Thankfully dozens of trusted resources are available to educate and equip parents and teachers on helping children negatively impacted by trauma. https://www.cdc.gov/coronavirus/2019-ncov/daily-life-coping/talking-with-children.html?CDC_AA_refVal=https%3A%2F%2Fwww.cdc.gov%2Fcoronavirus%2F2019-ncov%2Fcommunity%2Fschools-childcare%2Ftalking-with-children.html
Physical:
Chills, thirst, fatigue, nausea, fainting, vomiting, dizziness, weakness, chest pain, headaches, elevated blood pressure, rapid heart rate, muscle tremors, difficulty breathing, shock symptoms, etc.
Emotional:
Fear, guilt, grief, panic, denial, anxiety, irritability, depression, apprehension, emotional shock, feeling overwhelmed, loss of emotional control, etc.
Cognitive:
Confusion, nightmares, uncertainty, hyper-vigilance, suspiciousness, intrusive images, poor problem solving, poor abstract thinking, poor attention/memory and concentration, disorientation of time, places or people, difficulty identifying objects or students, heightened or lowered alertness, etc.
Behavioral:
Withdrawal, antisocial acts, inability to rest, intensified pacing, erratic movements, changes in social activity, changes in speech patterns, loss of or increase of appetite, experimentation with sexuality, substances, pornography or online gambling for older children.

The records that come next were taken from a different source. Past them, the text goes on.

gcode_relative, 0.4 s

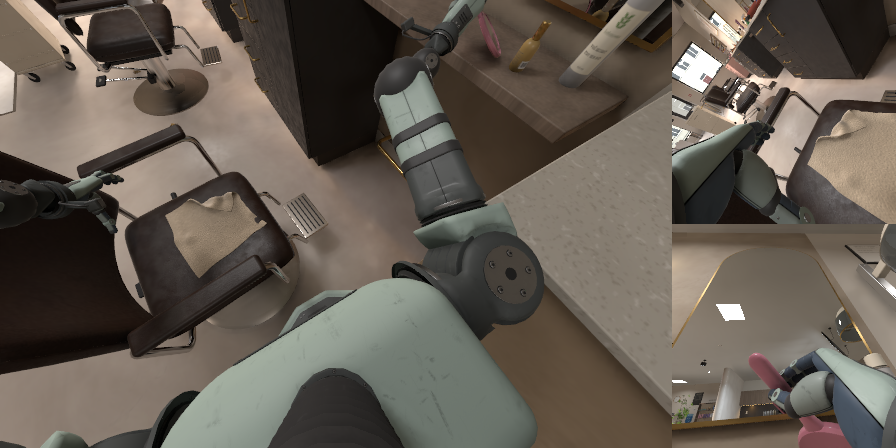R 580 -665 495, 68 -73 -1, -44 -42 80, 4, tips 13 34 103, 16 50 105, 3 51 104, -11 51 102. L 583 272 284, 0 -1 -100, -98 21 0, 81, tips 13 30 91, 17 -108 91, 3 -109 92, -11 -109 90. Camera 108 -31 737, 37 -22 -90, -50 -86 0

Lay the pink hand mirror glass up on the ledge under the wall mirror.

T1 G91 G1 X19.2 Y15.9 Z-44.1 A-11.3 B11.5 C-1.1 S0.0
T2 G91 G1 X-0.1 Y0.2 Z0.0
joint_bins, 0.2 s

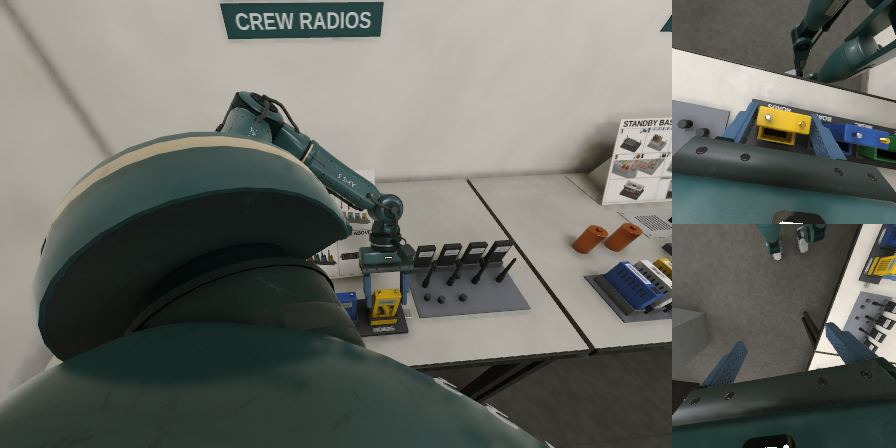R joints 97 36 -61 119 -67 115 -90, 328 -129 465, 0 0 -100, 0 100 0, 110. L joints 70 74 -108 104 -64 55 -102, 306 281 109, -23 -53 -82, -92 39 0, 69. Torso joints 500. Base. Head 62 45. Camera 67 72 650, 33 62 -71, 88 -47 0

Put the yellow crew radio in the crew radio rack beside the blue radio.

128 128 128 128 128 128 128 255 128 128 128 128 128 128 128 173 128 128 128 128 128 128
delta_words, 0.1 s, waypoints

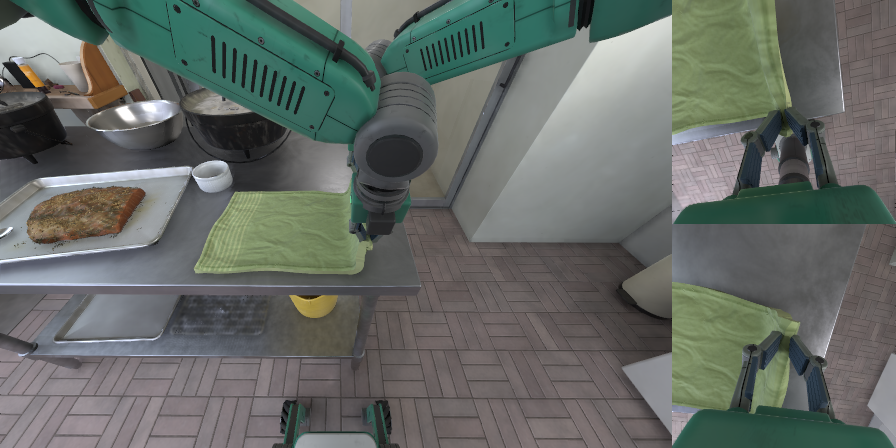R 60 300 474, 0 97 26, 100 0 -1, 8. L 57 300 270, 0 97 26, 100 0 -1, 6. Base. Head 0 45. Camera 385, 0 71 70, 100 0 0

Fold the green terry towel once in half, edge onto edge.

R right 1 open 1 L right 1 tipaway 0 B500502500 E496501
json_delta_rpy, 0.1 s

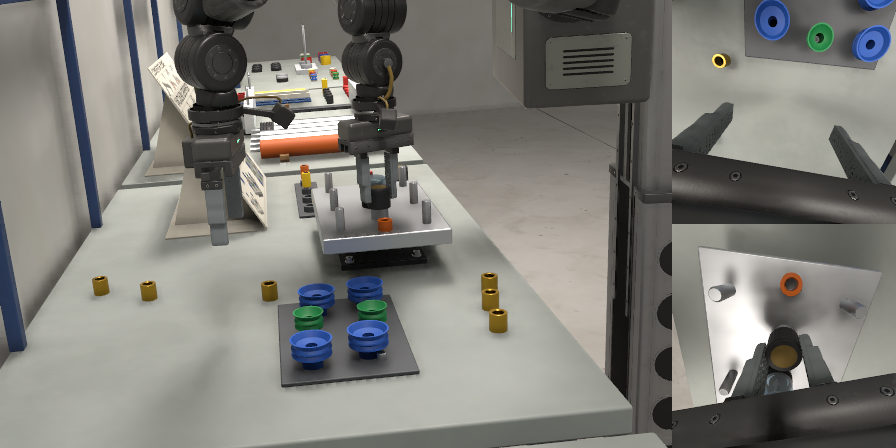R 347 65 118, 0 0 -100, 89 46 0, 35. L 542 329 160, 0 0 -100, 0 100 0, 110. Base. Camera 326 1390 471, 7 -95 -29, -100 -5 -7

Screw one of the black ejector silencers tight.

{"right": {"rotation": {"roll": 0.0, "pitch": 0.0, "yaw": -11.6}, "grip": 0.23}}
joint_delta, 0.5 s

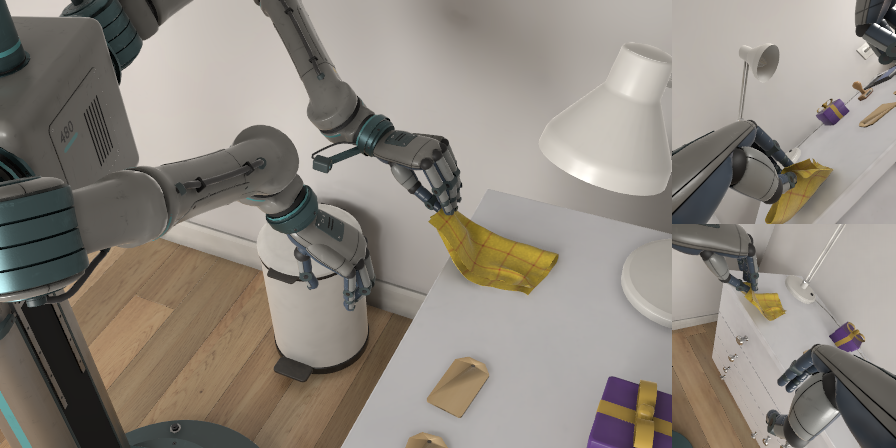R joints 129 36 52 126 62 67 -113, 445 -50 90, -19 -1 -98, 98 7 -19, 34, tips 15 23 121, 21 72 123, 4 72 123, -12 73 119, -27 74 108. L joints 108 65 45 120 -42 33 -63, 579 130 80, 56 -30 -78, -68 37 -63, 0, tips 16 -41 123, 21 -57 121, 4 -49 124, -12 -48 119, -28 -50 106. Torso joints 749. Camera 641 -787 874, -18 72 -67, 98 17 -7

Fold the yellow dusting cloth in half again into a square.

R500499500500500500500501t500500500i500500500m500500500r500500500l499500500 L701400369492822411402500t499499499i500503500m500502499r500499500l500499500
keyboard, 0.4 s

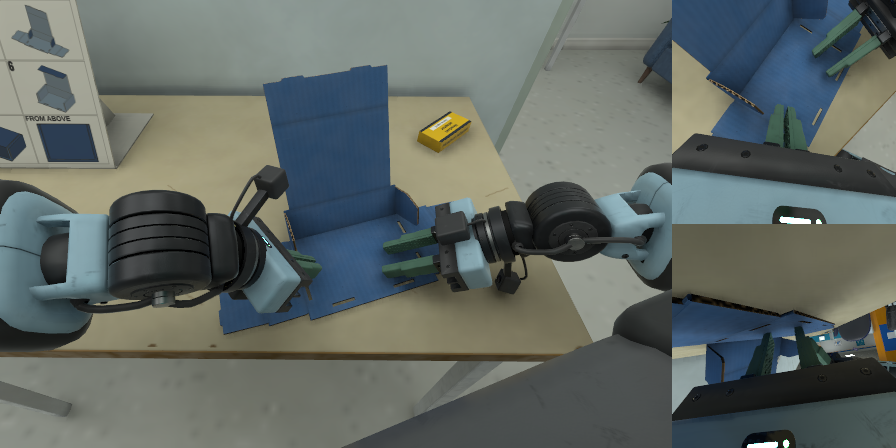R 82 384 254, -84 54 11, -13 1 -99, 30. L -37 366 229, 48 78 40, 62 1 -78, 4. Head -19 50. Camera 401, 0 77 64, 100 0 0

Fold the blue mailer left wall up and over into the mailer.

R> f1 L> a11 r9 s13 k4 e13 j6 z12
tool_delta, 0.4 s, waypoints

When in doubt about your children’s medical or mental health needs contact a trusted family member, a physician or certified mental health professional. Remember there are caring people who can help you and your children. You do not have to go through a crisis alone, but you do need to reach out for help. COVID-19 lockdown has not limited access to therapists, counselors, social workers, psychologists or clergy. Children and parents must actively deal with negative emotions now to move past the stress of coronavirus lockdown and find strength to cope with the challenges ahead. Good news – there are many groups available to help you figure it out.

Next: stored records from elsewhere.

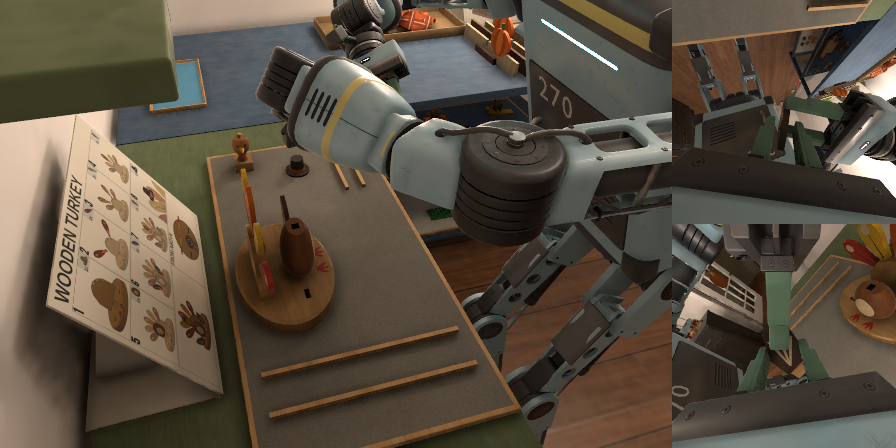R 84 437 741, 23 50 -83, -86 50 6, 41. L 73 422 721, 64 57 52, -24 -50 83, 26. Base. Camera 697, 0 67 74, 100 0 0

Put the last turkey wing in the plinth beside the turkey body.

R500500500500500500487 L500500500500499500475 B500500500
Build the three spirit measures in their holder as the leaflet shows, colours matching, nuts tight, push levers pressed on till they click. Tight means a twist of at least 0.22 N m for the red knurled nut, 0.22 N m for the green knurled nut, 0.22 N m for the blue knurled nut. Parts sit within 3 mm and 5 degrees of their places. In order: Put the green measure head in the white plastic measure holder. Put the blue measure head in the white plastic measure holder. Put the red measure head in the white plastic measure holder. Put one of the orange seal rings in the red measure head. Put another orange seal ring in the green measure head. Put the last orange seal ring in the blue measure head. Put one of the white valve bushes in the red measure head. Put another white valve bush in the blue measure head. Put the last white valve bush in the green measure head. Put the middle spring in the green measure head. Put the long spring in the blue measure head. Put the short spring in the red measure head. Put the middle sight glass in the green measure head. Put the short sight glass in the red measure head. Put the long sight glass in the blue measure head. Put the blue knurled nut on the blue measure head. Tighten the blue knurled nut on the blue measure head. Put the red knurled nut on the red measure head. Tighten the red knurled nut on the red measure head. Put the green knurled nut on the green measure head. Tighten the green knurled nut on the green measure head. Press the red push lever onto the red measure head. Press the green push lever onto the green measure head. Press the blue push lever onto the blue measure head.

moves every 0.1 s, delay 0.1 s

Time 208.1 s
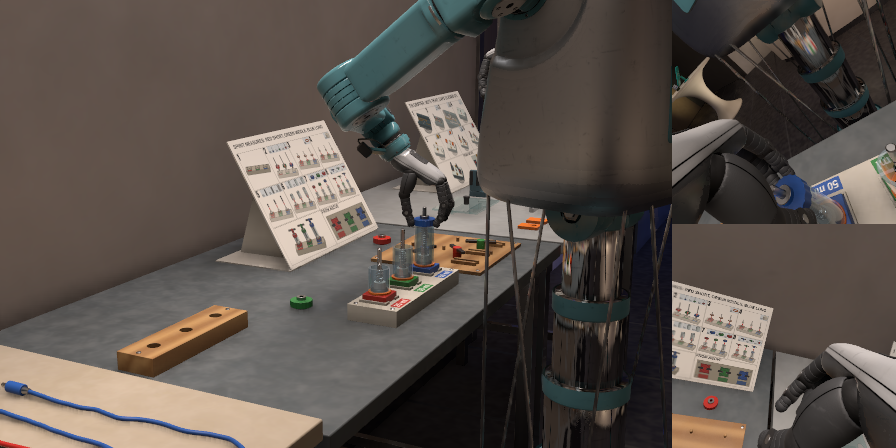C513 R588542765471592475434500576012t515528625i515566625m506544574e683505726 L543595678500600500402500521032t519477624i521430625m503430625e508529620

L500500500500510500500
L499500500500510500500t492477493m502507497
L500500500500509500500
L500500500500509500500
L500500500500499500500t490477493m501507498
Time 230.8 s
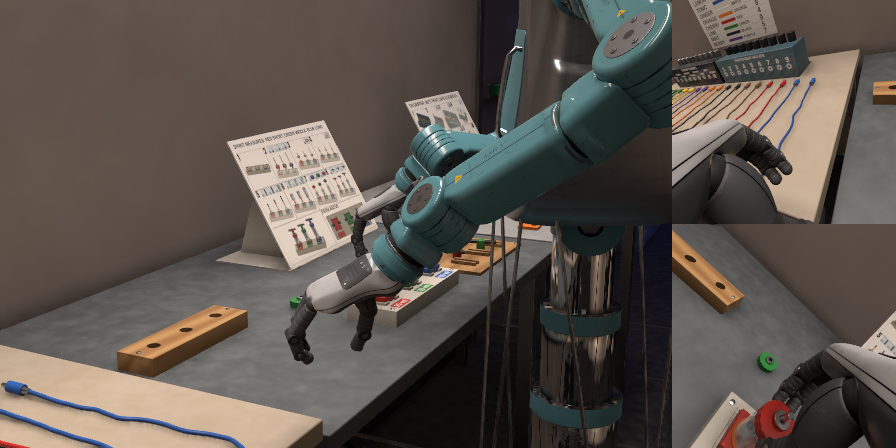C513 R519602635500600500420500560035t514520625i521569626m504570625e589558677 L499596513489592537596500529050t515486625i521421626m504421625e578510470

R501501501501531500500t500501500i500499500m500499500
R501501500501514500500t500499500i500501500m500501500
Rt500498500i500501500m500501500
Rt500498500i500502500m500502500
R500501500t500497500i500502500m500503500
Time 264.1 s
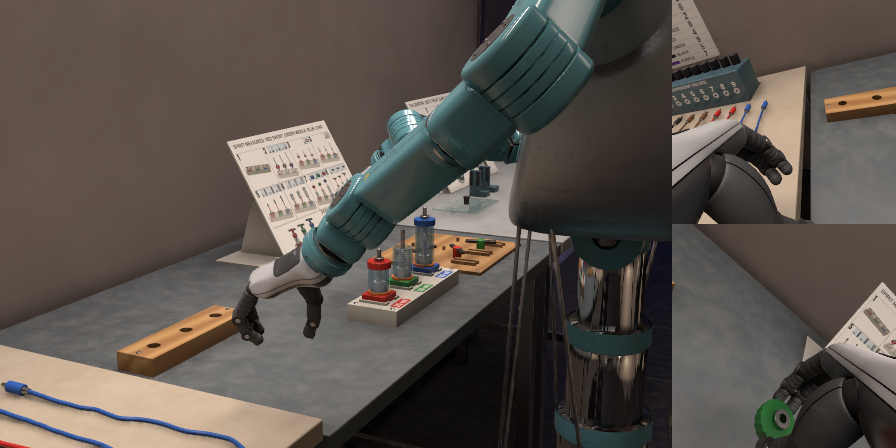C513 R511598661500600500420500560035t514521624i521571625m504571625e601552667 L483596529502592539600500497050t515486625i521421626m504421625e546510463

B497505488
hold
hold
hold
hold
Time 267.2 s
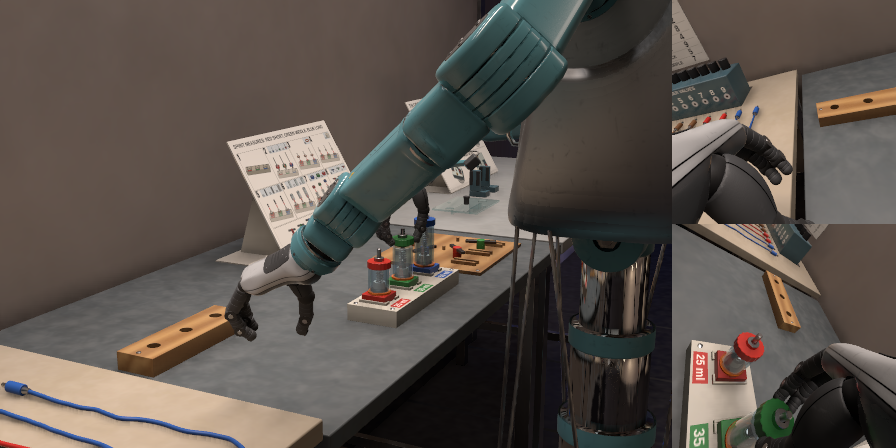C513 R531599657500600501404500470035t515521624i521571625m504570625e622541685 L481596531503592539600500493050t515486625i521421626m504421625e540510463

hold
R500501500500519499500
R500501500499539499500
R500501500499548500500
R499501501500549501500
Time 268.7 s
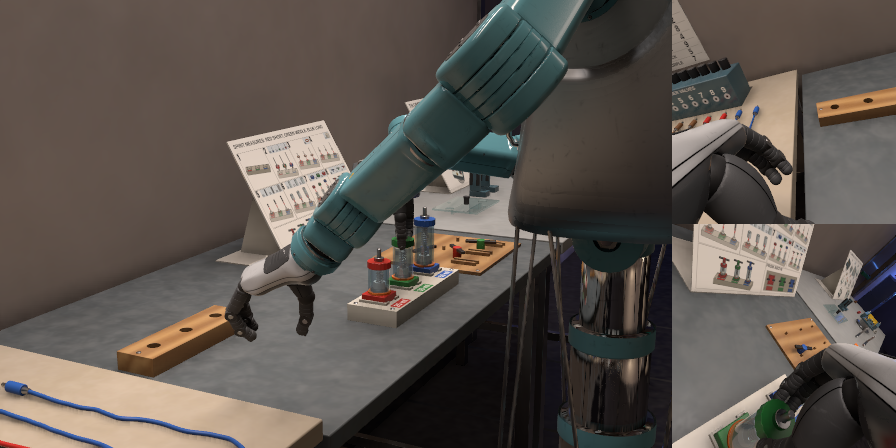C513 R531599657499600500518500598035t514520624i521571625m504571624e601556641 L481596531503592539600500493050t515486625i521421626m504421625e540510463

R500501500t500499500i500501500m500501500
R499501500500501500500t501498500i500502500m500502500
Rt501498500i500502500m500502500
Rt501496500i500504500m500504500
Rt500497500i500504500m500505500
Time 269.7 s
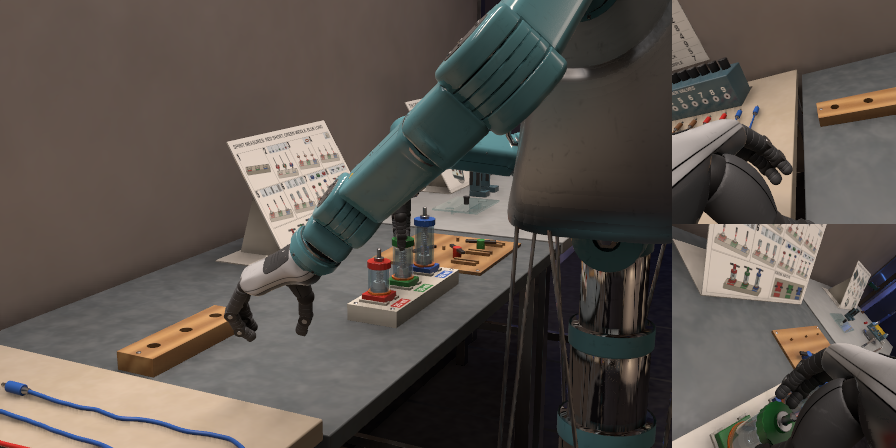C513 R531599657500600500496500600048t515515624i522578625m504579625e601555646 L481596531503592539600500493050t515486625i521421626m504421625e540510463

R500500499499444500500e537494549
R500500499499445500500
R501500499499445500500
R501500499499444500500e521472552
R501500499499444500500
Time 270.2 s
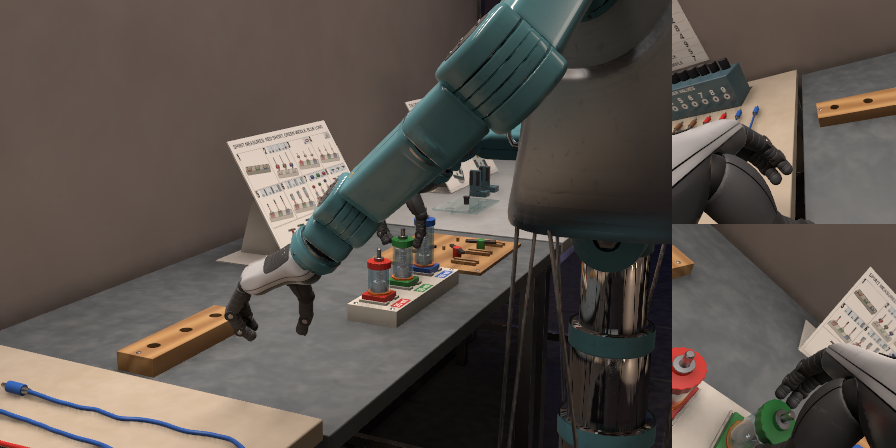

Growing up can be scary, but generations of children grew through global challenges in the past like the great depression and became disciplined and resilient. This generation of children could become mentally and spiritually stronger because of COVID-19. Courageous parenting will create courageous children. That could become the greatest gift to our culture. Disciplined students who have learned how to manage themselves with responsibility and gained skills on how to help others. That might be the brave new world we need, and it will be filled with confident young adults who learned how to cope by watching their parents lean into the coronavirus challenge.